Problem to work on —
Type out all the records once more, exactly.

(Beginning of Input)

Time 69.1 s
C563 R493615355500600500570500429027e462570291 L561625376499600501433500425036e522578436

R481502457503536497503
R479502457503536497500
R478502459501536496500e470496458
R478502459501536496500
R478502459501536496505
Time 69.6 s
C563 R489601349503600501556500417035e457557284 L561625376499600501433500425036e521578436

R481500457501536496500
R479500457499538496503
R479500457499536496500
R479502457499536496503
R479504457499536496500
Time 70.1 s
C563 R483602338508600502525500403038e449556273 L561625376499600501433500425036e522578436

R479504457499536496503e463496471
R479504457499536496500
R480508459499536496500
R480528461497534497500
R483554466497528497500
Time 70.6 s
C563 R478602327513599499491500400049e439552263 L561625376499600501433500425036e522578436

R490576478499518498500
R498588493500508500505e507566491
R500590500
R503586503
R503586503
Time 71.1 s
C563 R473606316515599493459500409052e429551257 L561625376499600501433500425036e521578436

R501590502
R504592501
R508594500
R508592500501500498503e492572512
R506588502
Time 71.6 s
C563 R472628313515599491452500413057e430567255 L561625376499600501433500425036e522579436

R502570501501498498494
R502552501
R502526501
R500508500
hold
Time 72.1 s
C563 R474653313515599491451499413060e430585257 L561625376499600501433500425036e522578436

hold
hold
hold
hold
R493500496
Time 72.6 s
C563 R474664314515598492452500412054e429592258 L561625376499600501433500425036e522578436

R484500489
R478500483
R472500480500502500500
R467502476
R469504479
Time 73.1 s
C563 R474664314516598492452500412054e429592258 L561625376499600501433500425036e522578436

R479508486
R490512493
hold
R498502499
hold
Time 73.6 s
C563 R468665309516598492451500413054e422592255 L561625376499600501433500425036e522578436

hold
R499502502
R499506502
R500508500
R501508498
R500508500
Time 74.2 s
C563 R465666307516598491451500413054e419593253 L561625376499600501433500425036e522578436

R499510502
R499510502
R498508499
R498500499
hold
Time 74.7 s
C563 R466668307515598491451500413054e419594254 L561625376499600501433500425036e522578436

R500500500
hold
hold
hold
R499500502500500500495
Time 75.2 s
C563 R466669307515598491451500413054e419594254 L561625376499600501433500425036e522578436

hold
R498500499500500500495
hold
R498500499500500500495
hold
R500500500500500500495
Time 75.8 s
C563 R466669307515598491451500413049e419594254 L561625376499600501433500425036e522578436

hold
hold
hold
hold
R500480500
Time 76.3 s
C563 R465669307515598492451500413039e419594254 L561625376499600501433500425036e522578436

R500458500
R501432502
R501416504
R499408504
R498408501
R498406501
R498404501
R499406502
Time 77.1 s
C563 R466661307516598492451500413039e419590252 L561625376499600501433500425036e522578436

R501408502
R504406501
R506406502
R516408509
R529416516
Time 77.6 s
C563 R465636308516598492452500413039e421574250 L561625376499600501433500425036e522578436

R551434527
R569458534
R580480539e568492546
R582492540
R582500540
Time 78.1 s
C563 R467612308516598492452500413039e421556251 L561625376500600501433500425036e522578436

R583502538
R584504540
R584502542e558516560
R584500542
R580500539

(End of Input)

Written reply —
Time 69.1 s
C563 R493615355500600500570500429027e462570291 L561625376499600501433500425036e522578436

R481502457503536497503
R479502457503536497500
R478502459501536496500e470496458
R478502459501536496500
R478502459501536496505
Time 69.6 s
C563 R489601349503600501556500417035e457557284 L561625376499600501433500425036e521578436

R481500457501536496500
R479500457499538496503
R479500457499536496500
R479502457499536496503
R479504457499536496500
Time 70.1 s
C563 R483602338508600502525500403038e449556273 L561625376499600501433500425036e522578436

R479504457499536496503e463496471
R479504457499536496500
R480508459499536496500
R480528461497534497500
R483554466497528497500
Time 70.6 s
C563 R478602327513599499491500400049e439552263 L561625376499600501433500425036e522578436

R490576478499518498500
R498588493500508500505e507566491
R500590500
R503586503
R503586503
Time 71.1 s
C563 R473606316515599493459500409052e429551257 L561625376499600501433500425036e521578436

R501590502
R504592501
R508594500
R508592500501500498503e492572512
R506588502
Time 71.6 s
C563 R472628313515599491452500413057e430567255 L561625376499600501433500425036e522579436

R502570501501498498494
R502552501
R502526501
R500508500
hold
Time 72.1 s
C563 R474653313515599491451499413060e430585257 L561625376499600501433500425036e522578436

hold
hold
hold
hold
R493500496
Time 72.6 s
C563 R474664314515598492452500412054e429592258 L561625376499600501433500425036e522578436

R484500489
R478500483
R472500480500502500500
R467502476
R469504479
Time 73.1 s
C563 R474664314516598492452500412054e429592258 L561625376499600501433500425036e522578436

R479508486
R490512493
hold
R498502499
hold
Time 73.6 s
C563 R468665309516598492451500413054e422592255 L561625376499600501433500425036e522578436

hold
R499502502
R499506502
R500508500
R501508498
R500508500
Time 74.2 s
C563 R465666307516598491451500413054e419593253 L561625376499600501433500425036e522578436

R499510502
R499510502
R498508499
R498500499
hold
Time 74.7 s
C563 R466668307515598491451500413054e419594254 L561625376499600501433500425036e522578436

R500500500
hold
hold
hold
R499500502500500500495
Time 75.2 s
C563 R466669307515598491451500413054e419594254 L561625376499600501433500425036e522578436

hold
R498500499500500500495
hold
R498500499500500500495
hold
R500500500500500500495
Time 75.8 s
C563 R466669307515598491451500413049e419594254 L561625376499600501433500425036e522578436

hold
hold
hold
hold
R500480500
Time 76.3 s
C563 R465669307515598492451500413039e419594254 L561625376499600501433500425036e522578436

R500458500
R501432502
R501416504
R499408504
R498408501
R498406501
R498404501
R499406502
Time 77.1 s
C563 R466661307516598492451500413039e419590252 L561625376499600501433500425036e522578436

R501408502
R504406501
R506406502
R516408509
R529416516
Time 77.6 s
C563 R465636308516598492452500413039e421574250 L561625376499600501433500425036e522578436

R551434527
R569458534
R580480539e568492546
R582492540
R582500540
Time 78.1 s
C563 R467612308516598492452500413039e421556251 L561625376500600501433500425036e522578436

R583502538
R584504540
R584502542e558516560
R584500542
R580500539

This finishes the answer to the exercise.